We present a method that uses complete textual profiles of MEDLINE abstracts instead of term co-occurrence information. It can be expected that two genes involved in the same pathology have a comparable textual profile. Therefore, the cosine-based distance between the weight vectors of their profiles is a valid measure for the similarity between them.

We created several textual profiles for every genetic locus in LocusLink and repeated this for differ-ent domain vocabularies. Again, the vocabularies define which aspect of the literature describing these loci is emphasized. They allow us to filter irrelevant information and focus on the information germane to the query at hand. In the example below we compare the performance of two vocab-ularies: one consisting of terms and phrases extracted from GO, and one comprising pathology terms and phrases derived from OMIM’s Morbid Map.

Another advantage of working with textual profiles is the straightforward way we can construct disease models. We assume that the literature about a set of genes known to be involved in a certain pathological condition contains all the relevant information and that the average textual profile of all profiles of these genes is a sound model for this pathology.
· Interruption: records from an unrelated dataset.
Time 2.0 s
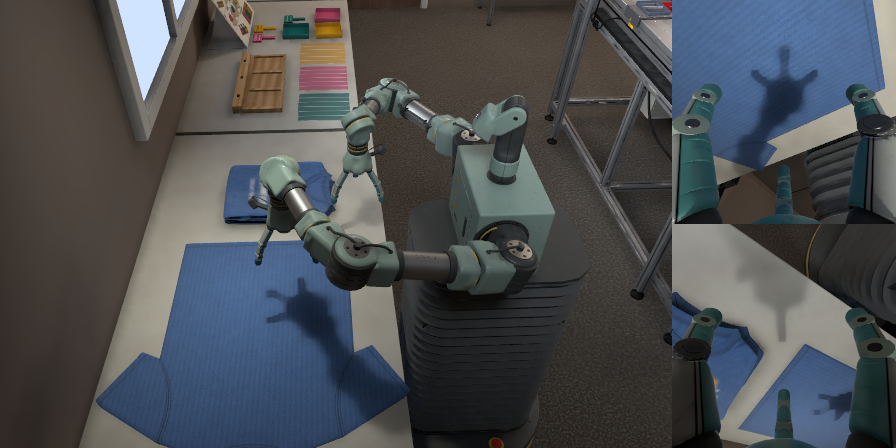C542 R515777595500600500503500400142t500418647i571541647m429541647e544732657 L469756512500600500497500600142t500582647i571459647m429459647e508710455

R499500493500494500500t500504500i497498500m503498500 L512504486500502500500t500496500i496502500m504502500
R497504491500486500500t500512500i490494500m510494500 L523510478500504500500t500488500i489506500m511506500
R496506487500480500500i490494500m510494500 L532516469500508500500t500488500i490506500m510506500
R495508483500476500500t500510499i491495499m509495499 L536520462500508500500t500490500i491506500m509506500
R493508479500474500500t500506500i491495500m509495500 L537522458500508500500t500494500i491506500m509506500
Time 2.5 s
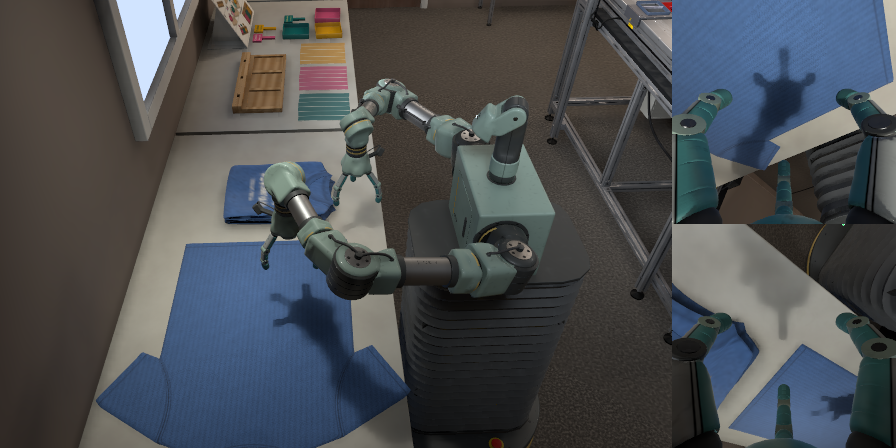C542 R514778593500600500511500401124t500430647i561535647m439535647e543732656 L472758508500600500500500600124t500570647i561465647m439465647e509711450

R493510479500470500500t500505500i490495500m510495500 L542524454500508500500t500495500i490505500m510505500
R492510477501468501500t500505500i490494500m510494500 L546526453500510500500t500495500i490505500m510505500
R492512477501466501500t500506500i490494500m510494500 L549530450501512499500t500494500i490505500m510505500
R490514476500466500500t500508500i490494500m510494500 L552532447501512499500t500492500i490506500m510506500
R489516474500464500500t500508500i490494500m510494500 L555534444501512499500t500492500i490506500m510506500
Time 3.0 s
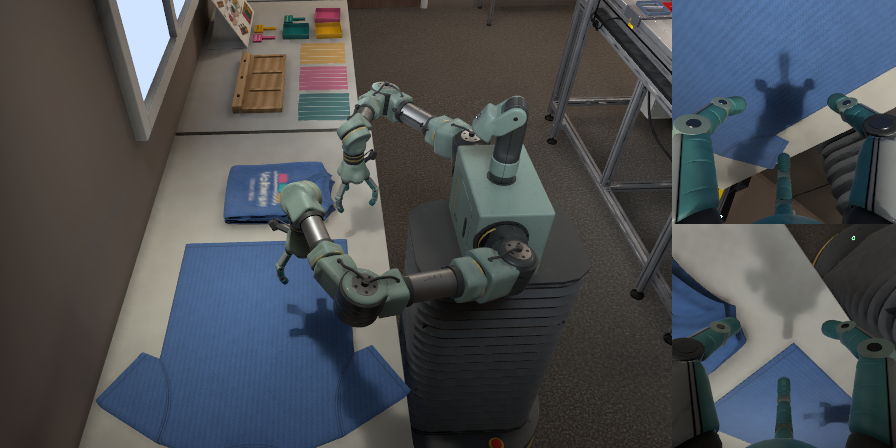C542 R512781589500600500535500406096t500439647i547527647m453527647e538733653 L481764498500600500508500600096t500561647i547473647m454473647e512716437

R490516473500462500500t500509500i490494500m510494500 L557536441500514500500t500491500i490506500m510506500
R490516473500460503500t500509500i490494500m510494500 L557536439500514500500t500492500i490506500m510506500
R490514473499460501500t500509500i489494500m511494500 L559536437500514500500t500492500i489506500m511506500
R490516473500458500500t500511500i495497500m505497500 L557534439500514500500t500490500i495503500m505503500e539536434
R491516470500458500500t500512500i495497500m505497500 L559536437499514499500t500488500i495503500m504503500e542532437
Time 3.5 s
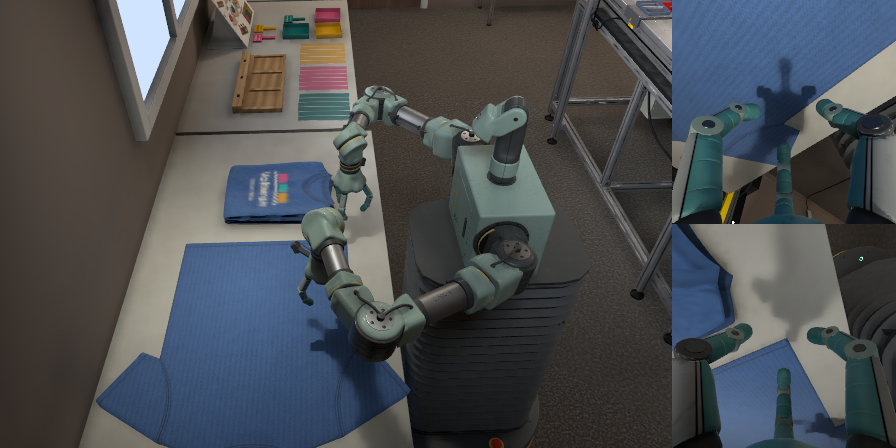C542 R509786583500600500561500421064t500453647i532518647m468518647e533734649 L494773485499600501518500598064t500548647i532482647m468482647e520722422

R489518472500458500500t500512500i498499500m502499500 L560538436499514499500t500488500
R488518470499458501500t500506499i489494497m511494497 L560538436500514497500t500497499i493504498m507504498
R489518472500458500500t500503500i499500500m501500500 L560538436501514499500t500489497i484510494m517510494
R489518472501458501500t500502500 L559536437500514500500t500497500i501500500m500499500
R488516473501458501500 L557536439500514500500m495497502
Once a model is built this way, we can prioritize a list of genes by measuring the cosine similarity between the weight vectors of all gene profiles and the weight vector of the model.

The Charcot-Marie-Tooth (CMT) disease will be used to exemplify our approach. We retrieved all genes known to be involved in the disease from OMIM’s Gene Map, resulting in a training set of 16 genes. Our model consists of the average textual profile of all gene profiles.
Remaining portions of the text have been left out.